# Emerging role of ARHGAP29 in melanoma cell phenotype switching

**Authors:** Beatrice Charlotte Tröster, Melanie Kappelmann‐Fenzl, Anja Katrin Bosserhoff, Nicole Rachinger

PMC · DOI: 10.1002/1878-0261.70114 · Molecular Oncology · 2025-09-04

## TL;DR

This study shows that ARHGAP29 promotes melanoma progression by enhancing tumor cell plasticity and invasiveness through RhoA/ROCK and SMAD2 signaling.

## Contribution

The study reveals ARHGAP29's novel role in melanoma cell plasticity and progression.

## Key findings

- ARHGAP29 promotes a mesenchymal-like, invasive phenotype in melanoma cells.
- ARHGAP29 modulates cell spreading via the RhoA/ROCK signaling pathway.
- ARHGAP29 influences SMAD2 activity, contributing to tumor progression.

## Abstract

Rho GTPase‐activating protein 29 (ARHGAP29) is an inhibitor of the Ras homolog family member A (RhoA)/Rho‐associated protein kinase (ROCK) signaling pathway. Studies in non‐melanoma cancer entities described that ARHGAP29 modulates the actin cytoskeleton, promoting tumor cell invasion. In melanoma, its function has been completely unknown. Our transcriptomic analyses revealed a strong expression of ARHGAP29 in melanoma cell lines compared to melanocytes.
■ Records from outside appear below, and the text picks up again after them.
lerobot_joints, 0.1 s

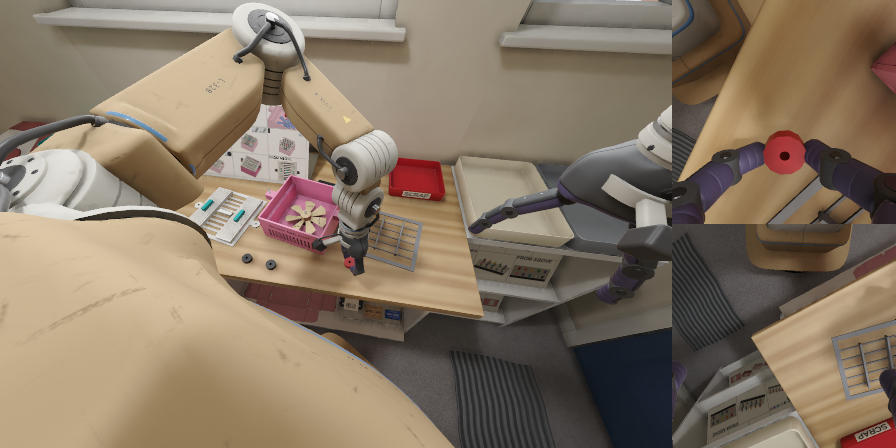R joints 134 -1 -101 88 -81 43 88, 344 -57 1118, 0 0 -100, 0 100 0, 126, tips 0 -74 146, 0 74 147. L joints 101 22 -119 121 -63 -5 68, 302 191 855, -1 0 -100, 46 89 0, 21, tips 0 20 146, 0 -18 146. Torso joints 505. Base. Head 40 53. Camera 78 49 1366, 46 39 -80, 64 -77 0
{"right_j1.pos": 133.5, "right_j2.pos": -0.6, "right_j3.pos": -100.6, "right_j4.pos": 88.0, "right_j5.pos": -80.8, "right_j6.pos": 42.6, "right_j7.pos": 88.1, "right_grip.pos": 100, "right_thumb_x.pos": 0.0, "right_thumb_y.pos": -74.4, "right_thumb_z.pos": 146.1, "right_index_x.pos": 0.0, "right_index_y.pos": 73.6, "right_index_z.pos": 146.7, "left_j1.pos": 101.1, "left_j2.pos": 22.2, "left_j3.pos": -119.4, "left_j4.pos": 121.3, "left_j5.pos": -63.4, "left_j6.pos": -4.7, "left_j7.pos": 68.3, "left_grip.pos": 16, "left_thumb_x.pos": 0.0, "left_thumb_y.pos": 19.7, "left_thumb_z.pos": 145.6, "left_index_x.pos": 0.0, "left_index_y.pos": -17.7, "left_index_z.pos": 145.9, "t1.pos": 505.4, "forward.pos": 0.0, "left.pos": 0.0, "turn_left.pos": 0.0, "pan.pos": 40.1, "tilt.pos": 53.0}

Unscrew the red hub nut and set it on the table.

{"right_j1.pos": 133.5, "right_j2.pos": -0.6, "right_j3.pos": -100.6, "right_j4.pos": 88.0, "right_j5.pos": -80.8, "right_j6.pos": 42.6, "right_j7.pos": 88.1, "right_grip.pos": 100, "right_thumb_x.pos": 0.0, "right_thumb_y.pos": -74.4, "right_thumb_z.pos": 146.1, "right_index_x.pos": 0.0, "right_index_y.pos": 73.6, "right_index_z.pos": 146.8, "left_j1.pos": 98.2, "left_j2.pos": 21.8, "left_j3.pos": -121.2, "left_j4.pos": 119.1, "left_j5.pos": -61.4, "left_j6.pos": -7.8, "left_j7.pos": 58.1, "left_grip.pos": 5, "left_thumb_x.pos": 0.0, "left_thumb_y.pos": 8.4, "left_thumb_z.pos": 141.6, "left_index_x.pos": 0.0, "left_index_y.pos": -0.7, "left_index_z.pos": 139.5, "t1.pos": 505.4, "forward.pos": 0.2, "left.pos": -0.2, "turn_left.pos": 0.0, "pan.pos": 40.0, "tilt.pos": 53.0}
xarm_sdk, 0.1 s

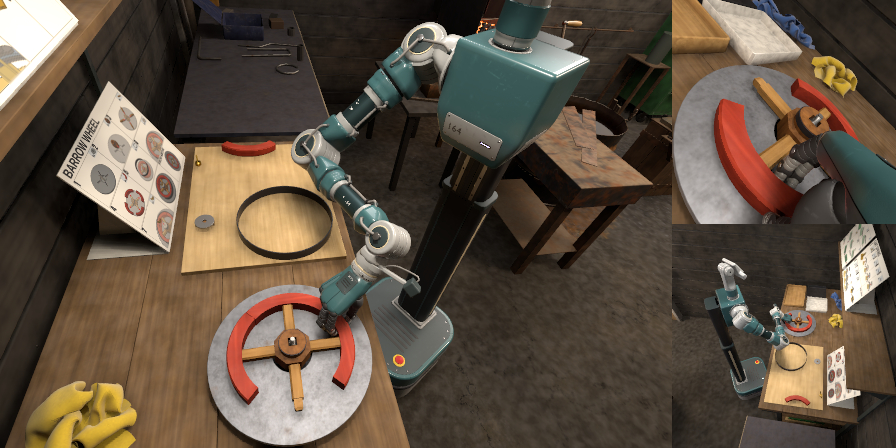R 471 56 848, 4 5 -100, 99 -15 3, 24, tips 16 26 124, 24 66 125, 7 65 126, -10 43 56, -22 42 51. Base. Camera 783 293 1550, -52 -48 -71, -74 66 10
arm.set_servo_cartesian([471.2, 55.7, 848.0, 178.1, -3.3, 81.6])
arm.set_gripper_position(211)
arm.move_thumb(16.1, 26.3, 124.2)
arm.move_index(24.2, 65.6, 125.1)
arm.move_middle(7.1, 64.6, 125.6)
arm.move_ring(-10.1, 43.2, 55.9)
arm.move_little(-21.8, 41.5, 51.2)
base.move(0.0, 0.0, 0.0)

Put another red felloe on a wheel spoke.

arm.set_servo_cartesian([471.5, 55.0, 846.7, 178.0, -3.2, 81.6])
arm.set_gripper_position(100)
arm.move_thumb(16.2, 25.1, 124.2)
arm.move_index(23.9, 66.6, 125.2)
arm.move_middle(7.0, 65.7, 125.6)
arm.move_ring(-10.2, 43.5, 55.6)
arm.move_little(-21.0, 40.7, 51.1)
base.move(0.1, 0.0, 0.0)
Therefore, we hypothesized that ARHGAP29 affects the migratory potential of melanoma cells and drives melanoma progression. By knocking down ARHGAP29, we demonstrated that it promotes a spread cell morphology through regulating the RhoA/ROCK pathway. Further investigations indicated the role of ARHGAP29 on SMAD activity. Interestingly, our data showed that ARHGAP29 expression is promoting tumor cell plasticity through a mesenchymal‐like, invasive phenotype. To summarize, this study gives insights into the functional role of ARHGAP29 and its downstream signaling in melanoma. Our findings provided evidence supporting the hypothesis that ARHGAP29 is an important player in melanoma progression, a promising and novel target in melanoma treatment.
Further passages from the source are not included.